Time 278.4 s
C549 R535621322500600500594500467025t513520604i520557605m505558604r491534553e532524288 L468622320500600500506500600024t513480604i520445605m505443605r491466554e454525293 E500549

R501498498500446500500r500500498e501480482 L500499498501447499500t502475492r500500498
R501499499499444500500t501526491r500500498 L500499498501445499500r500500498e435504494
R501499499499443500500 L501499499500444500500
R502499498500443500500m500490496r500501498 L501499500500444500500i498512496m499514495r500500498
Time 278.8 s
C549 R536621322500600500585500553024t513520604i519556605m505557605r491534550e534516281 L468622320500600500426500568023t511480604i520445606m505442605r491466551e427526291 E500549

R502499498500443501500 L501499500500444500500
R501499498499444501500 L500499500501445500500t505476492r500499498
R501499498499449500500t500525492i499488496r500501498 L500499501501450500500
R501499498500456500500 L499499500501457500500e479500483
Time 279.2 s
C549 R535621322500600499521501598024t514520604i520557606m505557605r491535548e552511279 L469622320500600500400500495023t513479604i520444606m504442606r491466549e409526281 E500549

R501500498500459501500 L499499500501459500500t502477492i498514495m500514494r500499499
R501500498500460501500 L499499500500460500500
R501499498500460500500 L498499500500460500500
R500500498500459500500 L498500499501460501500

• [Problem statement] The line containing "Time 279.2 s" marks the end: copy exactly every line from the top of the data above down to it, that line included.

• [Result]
Time 278.4 s
C549 R535621322500600500594500467025t513520604i520557605m505558604r491534553e532524288 L468622320500600500506500600024t513480604i520445605m505443605r491466554e454525293 E500549

R501498498500446500500r500500498e501480482 L500499498501447499500t502475492r500500498
R501499499499444500500t501526491r500500498 L500499498501445499500r500500498e435504494
R501499499499443500500 L501499499500444500500
R502499498500443500500m500490496r500501498 L501499500500444500500i498512496m499514495r500500498
Time 278.8 s
C549 R536621322500600500585500553024t513520604i519556605m505557605r491534550e534516281 L468622320500600500426500568023t511480604i520445606m505442605r491466551e427526291 E500549

R502499498500443501500 L501499500500444500500
R501499498499444501500 L500499500501445500500t505476492r500499498
R501499498499449500500t500525492i499488496r500501498 L500499501501450500500
R501499498500456500500 L499499500501457500500e479500483
Time 279.2 s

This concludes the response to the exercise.